The High Costs of Low Concern
We drive around a lot, sometimes with our laptops and other job-critical assets in our cars. Would you ever leave your car unlocked while you’re grabbing your coffee? What about at work? The answer is likely no because you know the security risk in leaving your vehicle unlocked day to day. So why do so many not apply this security thinking to the organizations we manage or work for?
Kaspersky Lab has released a report about external threats and exploits to their clients that covers the last seven years and the report is not optimistic for corporate users. In the past two years the amount of people who faced an exploit increased by 28% reaching 690,557 users across their corporate clients who encountered an exploit. The report had a primary takeaway: Keep your systems up-to-date! Sounds very simple, but the reality is never really so straightforward. It’s a bit like leaving your car doors wide open for thieves to have a free-for-all. Let’s explore why the investment for an up to date system is worth it and the high risks with business-as-usual.
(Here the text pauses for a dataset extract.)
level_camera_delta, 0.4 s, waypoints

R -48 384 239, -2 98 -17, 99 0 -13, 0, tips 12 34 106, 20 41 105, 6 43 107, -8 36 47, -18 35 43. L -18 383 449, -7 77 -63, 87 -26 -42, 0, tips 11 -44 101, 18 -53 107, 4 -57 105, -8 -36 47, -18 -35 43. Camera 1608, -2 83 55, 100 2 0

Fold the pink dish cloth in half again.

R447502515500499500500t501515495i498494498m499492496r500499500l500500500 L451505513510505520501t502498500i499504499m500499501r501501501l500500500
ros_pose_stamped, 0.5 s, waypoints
In Kaspersky’s report, of those who did encounter an exploit, 27% of the time it was the zero day Stuxnet LNK self-replicating worm. This worm exists in USB sticks exploits the vulnerability in shortcut link images (LNK files). Someone using an infected USB drive would not be aware of what they are carrying. The exploit was patched and secured by Microsoft in March 2015 however for systems that are not updated the Stuxnet worm is a very real and active threat. So you may ask yourself who uses outdated systems? Well according to analytics company Statcounter about 5.3% (StatCounter, 2017) of PC users are using Windows XP, which translate the hundreds of millions of outdated machines. Some of these users include healthcare industries, U.S. Military, Department of Education, retailers, and even NASA. With an outdated machine comes outdated browsers, software, and antivirus. This means there are layers up layers of vulnerabilities for users with outdated systems running. On Microsoft’s own blog they warned about out of date systems. Attacks on older systems has become so bad that Microsoft even released a ransomware patch for Windows XP users.
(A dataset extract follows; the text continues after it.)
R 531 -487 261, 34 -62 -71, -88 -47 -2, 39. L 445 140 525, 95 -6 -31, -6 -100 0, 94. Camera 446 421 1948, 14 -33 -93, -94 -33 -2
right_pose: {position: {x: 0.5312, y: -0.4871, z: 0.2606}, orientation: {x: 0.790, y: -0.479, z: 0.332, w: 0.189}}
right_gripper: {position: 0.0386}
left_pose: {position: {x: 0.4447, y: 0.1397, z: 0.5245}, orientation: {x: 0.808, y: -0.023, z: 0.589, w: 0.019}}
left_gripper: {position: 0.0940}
A very recent case study showing why operating on unsupported systems is bad practice comes from the National Health Service (NHS) of the UK. On May 12, 2017 the NHS was affected by a global cyber security attack with “ransomware”. This type of attack encrypts all of your files on your computer or server and then demands payment to decrypt it all, if payment is not made in a specified amount of time the files are all deleted. The attack targeted out-of-date windows systems and was able to infect 57,000 devices in 99 different countries. Such a prominent government agency being vulnerable raised a lot of questions about the UK’s ability to keep its systems secure. After much finger pointing and blaming it was found that the NHS was operating on Windows XP which had not been supported since 2014. With management and government not taking information security seriously it left the NHS vulnerable. Management did not heed warning from Microsoft in March, and in 2015 Defense Secretary, Michael Fallon, only allocated 2.6% of the £1.9bn cyber security budget (£50m) to the NHS to upgrade all systems to the most modern systems. Treating information security as an afterthought has cost the NHS and the government of the UK a lot of money and may have even cost lives due to the attack.
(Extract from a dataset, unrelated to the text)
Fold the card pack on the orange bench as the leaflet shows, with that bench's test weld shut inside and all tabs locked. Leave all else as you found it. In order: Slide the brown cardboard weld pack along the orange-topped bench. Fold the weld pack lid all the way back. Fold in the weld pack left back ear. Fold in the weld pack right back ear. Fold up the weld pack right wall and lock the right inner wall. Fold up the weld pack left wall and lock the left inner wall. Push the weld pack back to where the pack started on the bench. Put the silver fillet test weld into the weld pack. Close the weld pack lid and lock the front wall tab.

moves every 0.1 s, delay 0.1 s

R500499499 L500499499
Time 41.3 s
Accountability, is the keyword here. In the example above financing upgrades was a part of the failure with the NHS and UK government, upper management essentially. Who exactly should feel responsible in the event of a data breach? Executives sure don’t seem to feel it’s them. In a survey conducted by Nasdaq and Tanium the results were startling. A shocking 90% of executive respondents said they cannot read a cyber security report and would not know how to respond to a breach. In addition to that 40% of executives said that cyber security is not their responsibility. These were major publicly traded companies around the world. This attitude of not taking responsibility is fading away however. It seems that boards are requiring some incoming CEOs to have knowledge of information security and the risks that come with ignoring it, according to IBM cyber security Strategist Kevin Joseph.
Executive Commitment & Responsibility
What does it take to shift perspective and enable the cyber-security committed CEO and Board. Accenture has outlined what Chief Information Security Officers can do to catalyze this mindset. The most critical aspect here is that the CEO and Board are not just aware, it is that they are engaged and take responsibility for the risk of a data breach. The quickest way to get this to happen is to perform the following:
- Contextualize cyber security into the context of business strategy and risks.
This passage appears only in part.